Но каково соображеніе было у Спиридона о четвертованіи на десять частей, таково же было его составившееся понятіе о Франціи, Парижѣ, Версали и королевскомъ дворѣ. Онъ сталъ не на шутку бояться своего графчика и ожидать, что онъ какъ-нибудь нажалуется, и его, не говоря худого слова, обезглавятъ или сошлютъ въ какую-нибудь французскую Сибирь на вѣчныя времена.
И Спиридонъ, чтобы ужиться и не пропасть, сталъ, на сколько умѣлъ, ласковъ съ графчикомъ. Но и это продолжалось не долго. Какъ Кириллъ чахъ въ Петербургѣ въ домѣ дѣда, такъ и Спиридонъ, хотя здоровенный, сталъ чахнуть въ Версалѣ. Да и мудрено было, конечно, безвыходно и невозможно положеніе русскаго хама, костромича по происхожденію, уроженца деревни Степкиной Овражки, сотни разъ битаго и дранаго на всѣ лады, занесеннаго судьбой мачихой… Куда же? За нѣсколько шаговъ отъ блестящаго, пышнаго, сказочно великолѣпнаго двора короля, перваго щеголя своего вѣка, гуляющаго среди стриженныхъ аллей, бассейновъ, фонтановъ, среди цѣлой толпы бѣломраморныхъ статуй, цѣлой сіяющей толпы придворныхъ. Положеніе Спиридона, разумѣется, было такое же, каково положеніе таракана пруссака, волею судебъ очутившагося въ изящной бонбоньеркѣ, переполненной разными чудными и душистыми конфектами.

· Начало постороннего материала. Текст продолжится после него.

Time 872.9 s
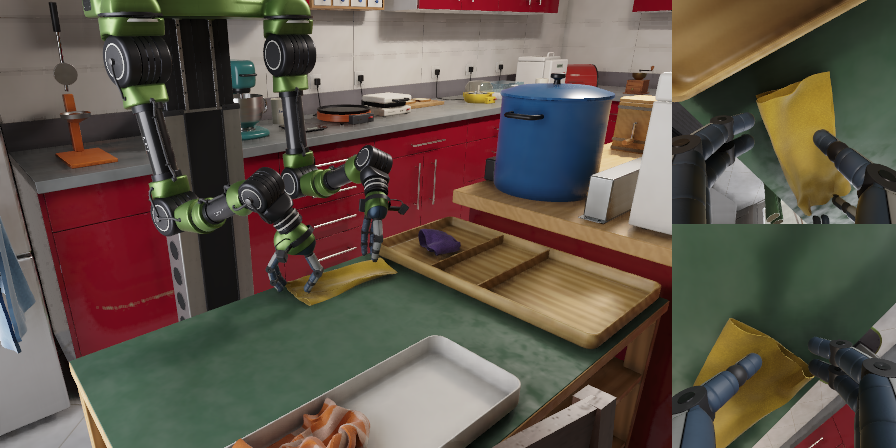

Такъ или иначе, но Спиридонъ началъ чахнуть и слезно началъ просить своего графчика проставить въ цидуляхъ, которыя онъ отписывалъ аккуратно дѣду, чтобы его, раба помиловали, простили и вернули на родимую сторону. Кириллъ изъ жалости два раза написалъ дѣду, что Сшфидонъ изнываетъ по отечеству и сталъ неузнаваемъ и жалокъ. Черезъ шесть мѣсяцевъ пріѣхаль въ Версаль, довезенный какимъ-то русскимъ, другой дядька, имя котораго юноша Кириллъ сразу и выговоритъ не могъ. Новый дядька былъ молодой, умный и расторопный парень, показавшійся ему даже очень добрымъ малымъ; онъ былъ тоже съ большущими, грубыми и красивыми руками, съ особымъ запахомъ чего-то жирно-горькаго, какъ и Спиридонъ, а назывался по имени Агафаклей.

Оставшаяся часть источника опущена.